To integrate OPA with EKS:
- Deploy OPA as a sidecar container in pods across your cluster
- Configure OPA sidecar to listen on localhost for policy decisions
- Register OPA with your Kubernetes API server for admission webhook
- Define Rego policies and load into OPA sidecars
Now when the API server receives a request to create or modify a resource, it will call the OPA sidecar for admission approval based on your policies. Requests are denied if policies fail.
Benefits of OPA:
- Unified policy engine for flexible policy definition
- Decouples policy from Kubernetes for portability
- Enables default deny and whitelist approaches
- Allows integration with external data sources
- Can watch config maps and secrets for auto policy reloads
Here is an example OPA policy that prevents creating pods with the ability to run as root:
# Deny pods with securityContext.runAsNonRoot: false
package kubernetes.admission
import data.kubernetes.pods
deny[msg] {
pods.review.object.spec.securityContext.runAsNonRoot == false
msg := "Pod cannot disable runAsNonRoot"This policy checks if the Pod spec defines securityContext.runAsNonRoot as false. If so, it will deny the create request and return a denial message.
To integrate this with OPA:
- Save the policy as a .rego file (e.g. require-nonroot.rego)

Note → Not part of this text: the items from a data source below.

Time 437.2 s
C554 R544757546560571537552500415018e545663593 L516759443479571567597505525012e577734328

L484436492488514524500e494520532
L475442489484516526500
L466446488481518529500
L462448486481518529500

- Load the policy into OPA using the REST API /v1/policies endpoint
- Configure the admission webhook to call the OPA sidecar for policy decisions
Now when the API server receives a Pod create request, OPA will evaluate the policy against the Pod spec. If runAsNonRoot is false, the create will be denied with the provided message.
In conclusion
Securing Kubernetes is an essential responsibility when running production workloads. While EKS provides a scalable foundation, hardening your cluster requires proactive effort. Use strong access controls, encryption, vulnerability management, and runtime monitoring to implement defense in depth. Leverage Kubernetes native security features like pod security policies and network policies to adhere to least privilege principles. And consider powerful tools like OPA to enforce custom policies across your stack. With vigilance and a layered approach, you can benefit from the automation of EKS while protecting your applications and data. Kubernetes empowers developers to ship code quickly but that velocity must be tempered with diligent security measures. As cloud architects and stewards of our organizations’ infrastructure, we must guide our users towards securely embracing the promise of containers.